Rezension

Gesellschaftskritik zwischen herzzerreißend und befremdlich

Das Seidenraupenzimmer - Sayaka Murata

Das Seidenraupenzimmer
von Sayaka Murata

Bewertet mit 4 Sternen

Natsuki freut sich immer besonders auf das jährliche Familientreffen zu Obon, denn hier trifft sie ihren Cousin Yu. Die beiden Jugendlichen haben es nicht leicht mit ihren Eltern und spüren eine instinktive Zusammengehörigkeit. Bei den Treffen im ländlich gelegenen Haus ihrer Großeltern, in dem früher einmal Seidenraupen gezüchtet wurden, verbringt Natsuki die glücklichsten Stunden ihres Lebens. Doch durch einen Fehler zieht sie zu allem Unglück auch noch den Zorn ihrer Familie auf sich.

Die Erzählung hat mich Anfangs so sehr berührt! Nüchtern schildert Ich-Erzählerin Natsuki ihr Leben, die Schikanen ihrer Mutter und ihrer Schwester und die Bedrängnisse, denen sie in der Schule ausgesetzt ist. Dabei ist sie so nachgiebig, so bemüht alles richtig zu machen und so lieb, dass es mich ganz fertig gemacht hat. Man mag sie schütteln, ihr zurufen „Wehr' dich!!“ aber sich zu wehren, das ist für ein Kind in der japanischen Gesellschaft einfach nicht drin. Es ist absolut  herzzerreißend, wie Natsuki versucht sich selbst zu retten.

Besonders erdrückend fand ich die Einmischung der Familie in das Privatleben, die auch für Erwachsene kein Ende kennt. Für mich fühlte es sich komplett übergriffig an, schien hier aber allgemein akzeptiert zu sein. Wer mit den gesellschaftlichen Regeln nicht zurecht kommt, muss sich zwangsläufig als Außenseiter und abnormal fühlen. Diesen Umstand hat Murata anhand ihrer Hauptfiguren sehr anschaulich illustriert.

Bis zu einem gewissen Punkt dachte ich „Ok, das wird ein Jahreshighlight!“ doch dann nahm die Geschichte etwas unerwartet eine recht surreale Wendung. Ich wünschte, ich könnte etwas anderes sagen, aber irgendwann wurde es mir etwas zu seltsam. Aber vielleicht bin ich schon zu sehr Teil der  „Firma“ um Natsukis Weg vollkommen zu verstehen. Schließlich sind Freiheit und Geborgenheit lange Zeit Fremdwörter für unsere Hauptfigur. Wie sie beides letztlich erlangt ist befremdlich aber tatsächlich nicht ganz unverständlich.
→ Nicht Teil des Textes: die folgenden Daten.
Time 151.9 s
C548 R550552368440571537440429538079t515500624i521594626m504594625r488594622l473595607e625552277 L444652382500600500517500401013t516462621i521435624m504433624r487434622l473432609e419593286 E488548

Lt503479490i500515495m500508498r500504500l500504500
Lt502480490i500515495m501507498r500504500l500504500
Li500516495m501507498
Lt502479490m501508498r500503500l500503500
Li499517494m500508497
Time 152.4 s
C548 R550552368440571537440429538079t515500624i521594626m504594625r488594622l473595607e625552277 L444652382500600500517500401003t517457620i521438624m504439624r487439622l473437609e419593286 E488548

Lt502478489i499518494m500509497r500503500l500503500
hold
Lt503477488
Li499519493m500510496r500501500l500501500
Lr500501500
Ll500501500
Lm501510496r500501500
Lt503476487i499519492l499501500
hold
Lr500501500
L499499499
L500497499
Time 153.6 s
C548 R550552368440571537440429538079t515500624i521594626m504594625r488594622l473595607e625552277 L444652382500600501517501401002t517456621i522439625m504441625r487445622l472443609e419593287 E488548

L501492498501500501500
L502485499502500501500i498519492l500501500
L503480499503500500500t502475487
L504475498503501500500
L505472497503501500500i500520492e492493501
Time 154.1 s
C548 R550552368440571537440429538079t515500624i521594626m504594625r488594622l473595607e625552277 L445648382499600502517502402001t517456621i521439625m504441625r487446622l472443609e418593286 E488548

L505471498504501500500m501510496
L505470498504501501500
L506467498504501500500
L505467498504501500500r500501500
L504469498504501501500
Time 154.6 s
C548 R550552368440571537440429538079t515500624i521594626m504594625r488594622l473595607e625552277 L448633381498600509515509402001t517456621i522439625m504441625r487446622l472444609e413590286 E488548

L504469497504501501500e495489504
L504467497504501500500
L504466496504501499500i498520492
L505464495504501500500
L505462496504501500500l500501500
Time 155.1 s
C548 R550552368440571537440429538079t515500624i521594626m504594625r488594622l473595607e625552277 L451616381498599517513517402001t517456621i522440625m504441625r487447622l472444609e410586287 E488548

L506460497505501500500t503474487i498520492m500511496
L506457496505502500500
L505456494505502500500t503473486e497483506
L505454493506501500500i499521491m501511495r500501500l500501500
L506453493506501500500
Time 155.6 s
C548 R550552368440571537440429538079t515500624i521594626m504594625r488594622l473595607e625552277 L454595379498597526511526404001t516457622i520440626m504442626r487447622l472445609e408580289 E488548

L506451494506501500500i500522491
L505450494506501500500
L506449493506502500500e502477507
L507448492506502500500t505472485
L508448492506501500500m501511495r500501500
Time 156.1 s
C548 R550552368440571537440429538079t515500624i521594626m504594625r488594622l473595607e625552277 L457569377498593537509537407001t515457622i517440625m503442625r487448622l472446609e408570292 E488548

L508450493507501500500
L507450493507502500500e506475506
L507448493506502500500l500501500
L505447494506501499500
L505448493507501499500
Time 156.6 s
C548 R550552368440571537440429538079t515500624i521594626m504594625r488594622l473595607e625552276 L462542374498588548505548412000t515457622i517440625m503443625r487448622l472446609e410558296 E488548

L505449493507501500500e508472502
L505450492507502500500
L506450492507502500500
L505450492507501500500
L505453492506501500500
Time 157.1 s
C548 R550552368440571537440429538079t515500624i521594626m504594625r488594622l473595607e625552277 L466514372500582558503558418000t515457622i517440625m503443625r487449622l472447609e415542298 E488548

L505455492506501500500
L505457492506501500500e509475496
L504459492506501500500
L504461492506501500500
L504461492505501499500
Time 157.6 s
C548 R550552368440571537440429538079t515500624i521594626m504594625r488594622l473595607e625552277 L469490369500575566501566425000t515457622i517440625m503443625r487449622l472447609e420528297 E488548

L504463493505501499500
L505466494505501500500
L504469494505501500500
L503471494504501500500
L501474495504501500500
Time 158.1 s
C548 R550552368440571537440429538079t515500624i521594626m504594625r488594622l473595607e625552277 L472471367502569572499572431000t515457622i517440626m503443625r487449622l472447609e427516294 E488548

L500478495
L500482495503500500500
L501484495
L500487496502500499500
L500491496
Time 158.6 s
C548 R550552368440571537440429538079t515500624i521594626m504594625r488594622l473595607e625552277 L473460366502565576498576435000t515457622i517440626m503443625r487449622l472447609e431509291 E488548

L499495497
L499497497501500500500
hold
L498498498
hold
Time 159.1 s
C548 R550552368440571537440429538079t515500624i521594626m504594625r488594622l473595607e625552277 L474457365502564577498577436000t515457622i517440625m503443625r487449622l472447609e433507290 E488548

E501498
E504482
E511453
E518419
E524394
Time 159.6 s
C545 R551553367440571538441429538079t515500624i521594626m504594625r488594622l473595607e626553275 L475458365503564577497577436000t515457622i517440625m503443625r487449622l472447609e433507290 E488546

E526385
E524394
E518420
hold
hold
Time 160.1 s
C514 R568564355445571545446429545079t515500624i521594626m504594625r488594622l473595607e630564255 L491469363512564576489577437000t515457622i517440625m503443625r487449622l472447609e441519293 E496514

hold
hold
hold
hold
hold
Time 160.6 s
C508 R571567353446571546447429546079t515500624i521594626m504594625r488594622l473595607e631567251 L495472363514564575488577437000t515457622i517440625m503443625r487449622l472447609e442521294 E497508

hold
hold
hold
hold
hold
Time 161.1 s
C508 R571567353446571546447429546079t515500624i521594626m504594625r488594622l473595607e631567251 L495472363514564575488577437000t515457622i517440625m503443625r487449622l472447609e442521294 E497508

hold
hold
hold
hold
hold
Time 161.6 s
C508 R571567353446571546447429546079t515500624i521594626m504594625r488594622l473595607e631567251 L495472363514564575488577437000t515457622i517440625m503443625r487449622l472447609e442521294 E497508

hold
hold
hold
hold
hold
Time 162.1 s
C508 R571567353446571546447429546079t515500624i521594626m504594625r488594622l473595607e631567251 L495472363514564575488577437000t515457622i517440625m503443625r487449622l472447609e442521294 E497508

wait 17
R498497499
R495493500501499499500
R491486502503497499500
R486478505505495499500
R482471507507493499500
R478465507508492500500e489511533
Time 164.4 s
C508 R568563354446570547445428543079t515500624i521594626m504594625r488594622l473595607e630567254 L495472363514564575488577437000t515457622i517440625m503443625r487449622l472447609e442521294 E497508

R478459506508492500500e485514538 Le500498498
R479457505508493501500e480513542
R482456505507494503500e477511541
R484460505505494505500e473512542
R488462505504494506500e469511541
Wie auch schon in der Ladenhüterin geht es um gesellschaftliche Zwänge und den Versuch sich daraus zu befreien. Wer Han Kang und die befremdlichen Begebenheiten in ihren Romanen mag, der wird auch mit dem Seidenraupenzimmer wunderbar zurecht kommen. Mir persönlich war nach dem berührenden Beginn der Bruch zum – wie soll ich es ausdrücken? – Absurden etwas zu hart. Allerdings entwirft Murata hier ein Szenario, das man so leicht nicht vergisst, dass einen nachdenken lässt und sich absolut großartig für Diskussionen in Leserunden und Buchklubs eignen dürfte.

Kommentare

wandagreen kommentierte am 15. Juni 2020 um 21:13

Sehr schöne Rezension! Man versteht wie sehr das Buch eigentlich eine andere Richtung gebraucht hätte, sie aber eben nicht bekommen konnte und wie die Leserin darunter leidet.
 

wandagreen kommentierte am 15. Juni 2020 um 21:14

Doppel. Ich könnte jetzt noch was anderes sagen. Ich lese oft deine Rezensionen.